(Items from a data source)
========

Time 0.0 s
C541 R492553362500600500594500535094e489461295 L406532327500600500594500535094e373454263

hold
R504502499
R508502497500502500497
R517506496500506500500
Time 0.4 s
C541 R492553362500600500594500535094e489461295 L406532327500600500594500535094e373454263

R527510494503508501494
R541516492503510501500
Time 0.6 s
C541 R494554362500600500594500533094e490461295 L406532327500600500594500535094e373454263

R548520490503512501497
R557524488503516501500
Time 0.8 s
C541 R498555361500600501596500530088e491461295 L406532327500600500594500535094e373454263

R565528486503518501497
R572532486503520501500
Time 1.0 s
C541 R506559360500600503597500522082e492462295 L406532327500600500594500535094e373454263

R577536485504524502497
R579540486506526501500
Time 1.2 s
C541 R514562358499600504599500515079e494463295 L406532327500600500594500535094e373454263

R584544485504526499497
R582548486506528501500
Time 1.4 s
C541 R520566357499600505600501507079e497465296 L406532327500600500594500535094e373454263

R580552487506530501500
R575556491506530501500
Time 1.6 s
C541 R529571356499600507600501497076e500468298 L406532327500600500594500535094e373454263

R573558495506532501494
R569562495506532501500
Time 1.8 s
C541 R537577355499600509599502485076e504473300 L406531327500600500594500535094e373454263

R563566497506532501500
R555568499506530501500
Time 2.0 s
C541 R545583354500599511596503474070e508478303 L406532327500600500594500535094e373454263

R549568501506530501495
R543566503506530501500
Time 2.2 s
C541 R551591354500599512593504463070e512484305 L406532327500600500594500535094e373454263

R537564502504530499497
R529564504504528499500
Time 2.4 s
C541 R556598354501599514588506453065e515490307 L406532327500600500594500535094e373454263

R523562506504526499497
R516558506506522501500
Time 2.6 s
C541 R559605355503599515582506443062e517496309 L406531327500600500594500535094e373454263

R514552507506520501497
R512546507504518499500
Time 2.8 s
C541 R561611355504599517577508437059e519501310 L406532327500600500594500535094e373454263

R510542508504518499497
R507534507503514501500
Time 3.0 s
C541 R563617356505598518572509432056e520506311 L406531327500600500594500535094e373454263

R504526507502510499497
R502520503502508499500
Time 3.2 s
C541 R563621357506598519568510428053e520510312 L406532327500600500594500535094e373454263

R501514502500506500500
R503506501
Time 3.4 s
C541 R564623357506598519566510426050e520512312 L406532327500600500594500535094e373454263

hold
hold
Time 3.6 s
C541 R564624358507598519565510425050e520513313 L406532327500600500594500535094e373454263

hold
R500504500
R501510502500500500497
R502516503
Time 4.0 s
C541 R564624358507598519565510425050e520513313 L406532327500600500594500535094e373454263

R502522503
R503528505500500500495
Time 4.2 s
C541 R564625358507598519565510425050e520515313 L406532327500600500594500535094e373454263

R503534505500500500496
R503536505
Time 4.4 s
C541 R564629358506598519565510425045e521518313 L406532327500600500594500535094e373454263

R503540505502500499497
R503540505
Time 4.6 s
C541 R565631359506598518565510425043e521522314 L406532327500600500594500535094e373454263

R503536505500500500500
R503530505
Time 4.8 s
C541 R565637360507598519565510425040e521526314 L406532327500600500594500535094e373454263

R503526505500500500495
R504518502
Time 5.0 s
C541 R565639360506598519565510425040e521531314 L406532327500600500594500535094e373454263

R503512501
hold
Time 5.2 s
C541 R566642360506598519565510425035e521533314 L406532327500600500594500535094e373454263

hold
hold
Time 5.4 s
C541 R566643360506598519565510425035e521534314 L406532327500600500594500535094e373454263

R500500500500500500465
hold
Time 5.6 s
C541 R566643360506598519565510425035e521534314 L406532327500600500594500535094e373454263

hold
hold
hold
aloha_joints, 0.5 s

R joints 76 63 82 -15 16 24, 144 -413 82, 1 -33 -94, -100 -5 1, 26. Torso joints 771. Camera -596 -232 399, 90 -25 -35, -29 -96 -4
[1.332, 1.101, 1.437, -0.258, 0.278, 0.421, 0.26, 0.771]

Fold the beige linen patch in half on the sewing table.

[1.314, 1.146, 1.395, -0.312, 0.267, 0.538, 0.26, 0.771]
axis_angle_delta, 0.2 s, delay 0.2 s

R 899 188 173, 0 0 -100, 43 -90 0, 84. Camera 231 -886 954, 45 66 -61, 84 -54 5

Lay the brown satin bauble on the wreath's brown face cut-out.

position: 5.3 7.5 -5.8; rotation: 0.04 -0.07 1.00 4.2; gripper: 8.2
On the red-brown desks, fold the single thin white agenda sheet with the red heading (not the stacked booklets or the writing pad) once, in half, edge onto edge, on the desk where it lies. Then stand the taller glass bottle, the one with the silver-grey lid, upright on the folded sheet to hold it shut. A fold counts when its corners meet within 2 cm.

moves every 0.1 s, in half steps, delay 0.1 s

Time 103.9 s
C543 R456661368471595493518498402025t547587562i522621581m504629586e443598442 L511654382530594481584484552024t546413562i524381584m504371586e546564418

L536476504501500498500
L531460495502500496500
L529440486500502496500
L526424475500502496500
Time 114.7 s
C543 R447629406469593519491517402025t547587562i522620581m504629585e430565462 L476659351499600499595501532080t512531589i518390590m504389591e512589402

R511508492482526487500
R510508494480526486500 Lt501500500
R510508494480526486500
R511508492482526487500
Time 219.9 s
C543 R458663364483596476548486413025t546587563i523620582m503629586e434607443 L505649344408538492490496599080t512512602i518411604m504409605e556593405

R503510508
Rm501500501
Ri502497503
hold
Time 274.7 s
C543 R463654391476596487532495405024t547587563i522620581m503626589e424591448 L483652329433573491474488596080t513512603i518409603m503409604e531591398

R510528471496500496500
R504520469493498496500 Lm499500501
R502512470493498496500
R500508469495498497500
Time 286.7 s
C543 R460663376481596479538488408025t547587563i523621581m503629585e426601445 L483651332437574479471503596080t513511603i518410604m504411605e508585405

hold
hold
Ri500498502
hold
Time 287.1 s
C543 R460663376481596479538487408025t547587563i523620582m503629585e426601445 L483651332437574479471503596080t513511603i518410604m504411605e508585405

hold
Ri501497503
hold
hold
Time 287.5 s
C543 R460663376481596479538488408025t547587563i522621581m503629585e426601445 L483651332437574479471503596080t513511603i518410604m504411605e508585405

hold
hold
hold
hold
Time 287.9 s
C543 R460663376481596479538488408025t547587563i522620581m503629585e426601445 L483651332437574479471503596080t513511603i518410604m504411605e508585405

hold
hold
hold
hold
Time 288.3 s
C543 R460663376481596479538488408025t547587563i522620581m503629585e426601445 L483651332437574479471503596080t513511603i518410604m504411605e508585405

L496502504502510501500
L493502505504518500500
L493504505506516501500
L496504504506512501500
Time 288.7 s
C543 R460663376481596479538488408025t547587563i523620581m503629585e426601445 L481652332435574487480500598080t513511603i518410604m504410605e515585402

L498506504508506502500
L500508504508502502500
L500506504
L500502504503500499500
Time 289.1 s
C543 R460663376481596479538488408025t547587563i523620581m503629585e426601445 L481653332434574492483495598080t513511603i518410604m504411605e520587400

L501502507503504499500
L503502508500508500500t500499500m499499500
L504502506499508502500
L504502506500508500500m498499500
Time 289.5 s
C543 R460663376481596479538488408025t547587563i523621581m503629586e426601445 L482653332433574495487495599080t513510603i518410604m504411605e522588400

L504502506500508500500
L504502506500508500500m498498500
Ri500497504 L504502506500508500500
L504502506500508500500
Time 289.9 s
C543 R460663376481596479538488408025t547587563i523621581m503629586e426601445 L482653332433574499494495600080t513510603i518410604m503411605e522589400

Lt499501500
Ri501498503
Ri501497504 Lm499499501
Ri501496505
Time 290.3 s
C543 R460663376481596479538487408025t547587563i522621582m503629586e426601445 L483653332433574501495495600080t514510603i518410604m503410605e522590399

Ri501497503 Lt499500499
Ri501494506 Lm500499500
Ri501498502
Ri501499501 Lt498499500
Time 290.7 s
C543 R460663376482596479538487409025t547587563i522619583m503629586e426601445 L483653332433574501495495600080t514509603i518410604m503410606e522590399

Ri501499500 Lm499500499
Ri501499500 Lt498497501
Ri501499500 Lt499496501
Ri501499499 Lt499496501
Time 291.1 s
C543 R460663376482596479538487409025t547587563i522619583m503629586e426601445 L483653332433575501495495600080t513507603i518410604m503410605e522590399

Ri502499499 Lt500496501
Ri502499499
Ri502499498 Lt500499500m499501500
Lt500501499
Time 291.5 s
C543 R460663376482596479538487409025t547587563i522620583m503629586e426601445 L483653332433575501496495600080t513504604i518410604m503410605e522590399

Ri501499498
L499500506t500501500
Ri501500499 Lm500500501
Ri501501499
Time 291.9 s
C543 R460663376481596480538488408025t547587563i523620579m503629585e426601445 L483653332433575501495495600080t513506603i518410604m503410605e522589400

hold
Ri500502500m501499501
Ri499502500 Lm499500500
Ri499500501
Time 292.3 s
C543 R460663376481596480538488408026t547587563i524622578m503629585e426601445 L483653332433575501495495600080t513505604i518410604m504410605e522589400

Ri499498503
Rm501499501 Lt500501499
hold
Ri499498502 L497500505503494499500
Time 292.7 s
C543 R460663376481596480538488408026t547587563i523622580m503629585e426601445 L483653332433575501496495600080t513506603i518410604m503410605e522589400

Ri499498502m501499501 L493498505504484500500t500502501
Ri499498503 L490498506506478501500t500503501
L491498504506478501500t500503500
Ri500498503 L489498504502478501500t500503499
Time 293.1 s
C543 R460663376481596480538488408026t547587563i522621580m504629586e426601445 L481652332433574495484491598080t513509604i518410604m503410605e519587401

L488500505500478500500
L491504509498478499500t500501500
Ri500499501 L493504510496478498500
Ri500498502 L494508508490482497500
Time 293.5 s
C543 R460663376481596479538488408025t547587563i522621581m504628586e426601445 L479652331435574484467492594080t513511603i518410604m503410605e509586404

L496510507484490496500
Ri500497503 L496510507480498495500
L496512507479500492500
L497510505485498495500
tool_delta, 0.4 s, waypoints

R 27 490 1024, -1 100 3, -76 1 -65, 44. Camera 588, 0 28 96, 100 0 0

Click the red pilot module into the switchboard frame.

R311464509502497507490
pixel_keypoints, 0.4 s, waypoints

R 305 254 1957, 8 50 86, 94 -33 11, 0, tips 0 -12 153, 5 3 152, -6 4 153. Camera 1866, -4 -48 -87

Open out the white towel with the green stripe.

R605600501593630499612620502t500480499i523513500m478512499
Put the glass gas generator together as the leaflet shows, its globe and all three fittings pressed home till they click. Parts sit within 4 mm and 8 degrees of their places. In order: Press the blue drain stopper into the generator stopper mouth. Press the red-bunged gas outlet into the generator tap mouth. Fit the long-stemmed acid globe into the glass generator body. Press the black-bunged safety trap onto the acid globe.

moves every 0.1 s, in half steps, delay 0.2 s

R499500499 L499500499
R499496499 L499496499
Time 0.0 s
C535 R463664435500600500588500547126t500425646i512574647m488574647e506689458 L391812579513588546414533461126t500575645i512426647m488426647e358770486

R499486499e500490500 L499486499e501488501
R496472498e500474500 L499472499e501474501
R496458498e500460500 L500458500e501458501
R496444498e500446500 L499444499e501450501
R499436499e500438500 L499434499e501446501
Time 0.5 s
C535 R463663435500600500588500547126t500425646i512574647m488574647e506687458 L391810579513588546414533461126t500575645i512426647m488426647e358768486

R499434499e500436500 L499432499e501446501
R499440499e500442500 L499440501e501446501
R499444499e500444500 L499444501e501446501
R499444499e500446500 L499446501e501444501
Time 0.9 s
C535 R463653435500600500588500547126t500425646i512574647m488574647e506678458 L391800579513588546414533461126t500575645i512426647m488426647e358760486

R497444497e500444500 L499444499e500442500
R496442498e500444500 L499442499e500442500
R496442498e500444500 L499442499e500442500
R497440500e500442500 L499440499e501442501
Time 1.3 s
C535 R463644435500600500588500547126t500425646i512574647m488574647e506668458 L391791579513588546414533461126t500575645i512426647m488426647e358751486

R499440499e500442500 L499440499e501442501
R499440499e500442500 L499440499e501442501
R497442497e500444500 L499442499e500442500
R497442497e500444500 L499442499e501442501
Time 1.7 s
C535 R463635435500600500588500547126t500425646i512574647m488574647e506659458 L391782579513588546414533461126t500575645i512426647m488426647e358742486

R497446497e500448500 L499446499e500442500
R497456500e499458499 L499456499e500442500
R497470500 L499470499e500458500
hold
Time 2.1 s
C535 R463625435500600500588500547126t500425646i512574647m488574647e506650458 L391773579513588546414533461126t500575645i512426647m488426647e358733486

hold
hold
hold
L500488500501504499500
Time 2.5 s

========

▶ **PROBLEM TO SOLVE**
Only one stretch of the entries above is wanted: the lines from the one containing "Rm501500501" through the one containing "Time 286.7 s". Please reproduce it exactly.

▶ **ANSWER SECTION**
Rm501500501
Ri502497503
hold
Time 274.7 s
C543 R463654391476596487532495405024t547587563i522620581m503626589e424591448 L483652329433573491474488596080t513512603i518409603m503409604e531591398

R510528471496500496500
R504520469493498496500 Lm499500501
R502512470493498496500
R500508469495498497500
Time 286.7 s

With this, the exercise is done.